Huckvale Erik D, Moseley Hunter N B
Markey Cancer Center, University of Kentucky, Lexington, KY 40506, USA.
Superfund Research Center, University of Kentucky, Lexington, KY 40506, USA.
bioRxiv. 2024 Apr 2:2024.04.01.587582. doi: 10.1101/2024.04.01.587582.

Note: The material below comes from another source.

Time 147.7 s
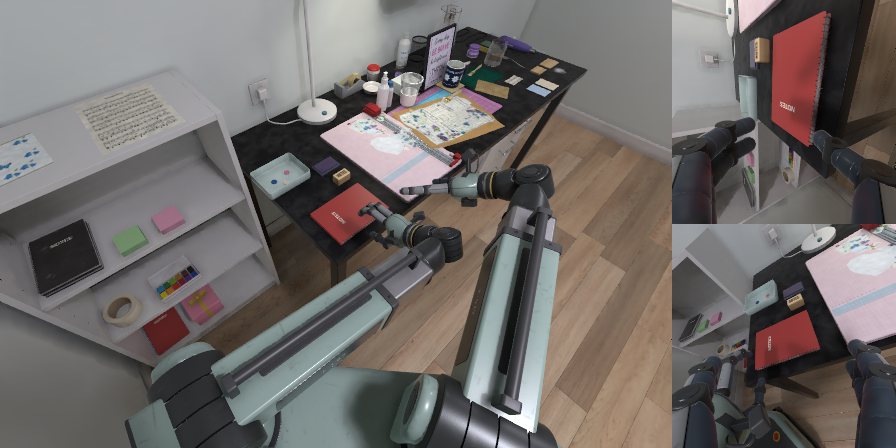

A major limitation of most metabolomics datasets is the sparsity of pathway annotations of detected metabolites. It is common for less than half of identified metabolites in these datasets to have known metabolic pathway involvement. Trying to address this limitation, machine learning models have been developed to predict the association of a metabolite with a "pathway category", as defined by one of the metabolic knowledgebases like the Kyoto Encyclopedia of Gene and Genomes. Most of these models are implemented as a single binary classifier specific to a single pathway category, requiring a set of binary classifiers for generating predictions for multiple pathway categories. This single binary classifier per pathway category approach both multiplies the computational resources necessary for training while diluting the positive entries in gold standard datasets needed for training. To address the limitations of training separate classifiers, we propose a generalization of the metabolic pathway prediction problem using a single binary classifier that accepts both features representing a metabolite and features representing a generic pathway category and then predicts whether the given metabolite is involved in the corresponding pathway category. We demonstrate that this metabolite-pathway features-pair approach is not only competitive with the combined performance of training separate binary classifiers, but it outperforms the previous benchmark models.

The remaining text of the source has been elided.